The number of high school youngsters in the crowd was estimated at 50 to 75. There was a long string of cars going to and returning from the side trip to the North St. Paul tavern. As to what took place just before the accident, Gloria testified:
“Q. Did you have any conversation with Harry immediately before the accident?
“A. Well, when we first left that place, that tavern or whatever it was after the party we drove along, and I asked him one time to slow down, and he did, and then the Kordiak boy leaned forward, and he also asked him if he wouldn’t slow down a little, and he did slow down, and we rode along like that for a while. He wasn’t going very fast, and then he increased his speed again and started going fast. There was some other cars, I don’t know who the other cars were, but there were a few other cars that came along and passed him. Then he started going fast again.”
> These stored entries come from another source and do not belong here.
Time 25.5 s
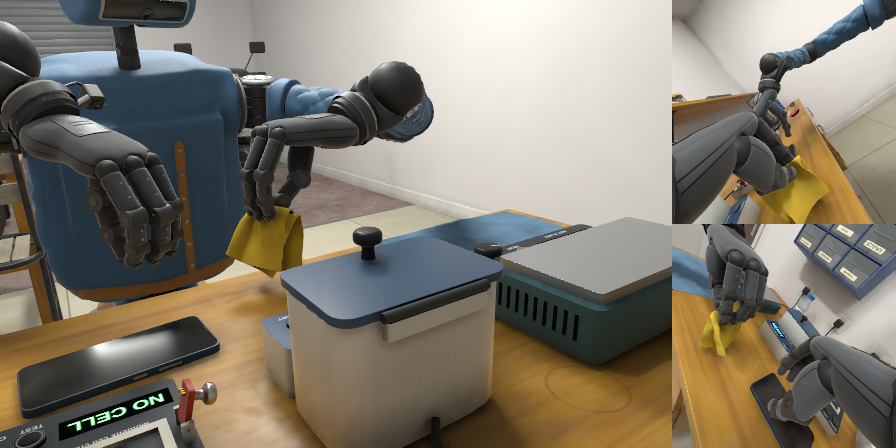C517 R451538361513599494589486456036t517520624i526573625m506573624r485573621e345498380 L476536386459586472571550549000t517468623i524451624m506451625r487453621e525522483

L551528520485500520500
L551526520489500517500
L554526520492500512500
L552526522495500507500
The distance from the tavern to the place of the accident is only about six miles, so the time consumed amounted to only a few minutes. To require plaintiff to accept an adverse verdict upon *138the theory submitted by the trial court would be most unfair. Bather, we should apply the principle so fully and accurately stated in the recent case of Goldberg v. Cook, 206 Minn. 450, 457, 289 N. W. 512, 515. There, plaintiff was not driving the car and had no control or right of control. She committed no affirmative act that caused or contributed to the accident. She stood charged with omission to act, but the evidence failed to show any duty to act. So far as appeared, she was not aware of any danger, and there was nothing to warn her that danger was imminent until the accident happened, when it was impossible for her to do anything to prevent it. The negligence of the driver was not imputable to plaintiff, and the evidence failed to show any contributory negligence on her part. So here.
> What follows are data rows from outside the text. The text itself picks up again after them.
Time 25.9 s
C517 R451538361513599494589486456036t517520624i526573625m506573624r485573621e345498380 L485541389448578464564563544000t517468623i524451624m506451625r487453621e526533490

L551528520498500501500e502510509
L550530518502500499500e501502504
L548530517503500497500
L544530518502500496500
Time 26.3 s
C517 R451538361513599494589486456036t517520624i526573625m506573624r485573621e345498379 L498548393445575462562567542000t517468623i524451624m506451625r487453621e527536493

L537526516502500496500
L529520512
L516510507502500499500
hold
Of like import is Carlson v. Naddy, 181 Minn. 180, 181, 232 N. W. 3, 4, from which we quote:
“* * * An instruction was requested for defendant that ‘contributory negligence would be such negligence as contributed in the slightest degree to the injury.’ That instruction was properly refused. It is objectionable for the reasons stated in [the Minnesota cases cited]. A ‘correct statement is that the plaintiff’s negligence, to prevent a recovery, must contribute proximately to the injury as a cause.’ * * * The question is not as to the amount of a plaintiff’s negligence, if any, but whether, if present at all, it contributed as a cause proximately to the result.”
Defendants rely upon Hubenette v. Ostby, 213 Minn. 349, 6 N. W. (2d) 637. There, plaintiff had been riding with defendant driver many hours at speeds of 70 to 80 miles per hour. Plaintiff had repeatedly protested the high rate of speed, but to no avail. Instead, defendant driver bragged (213 Minn. 351, 6 N. W. [2d] 639), “The car can go easily 80 miles, that is nothing for this car.” As he passed another car, he remarked, “Watch me make that car go backwards.” Defendant was traveling at that rate of speed when the accident occurred. We there held that a jury issue was presented as to whether plaintiff should have taken steps for his own *139safety in addition to his ineffective protests. That case differs from the situation here, in that the evidence there clearly showed plaintiff’s knowledge of the driver’s high and dangerous rate of speed. Danger must have been plainly apparent to him. Such is not the situation here.
We conclude that the trial court’s instruction on the question of decedent’s contributory negligence was erroneous and that a new trial should be had. It is so ordered.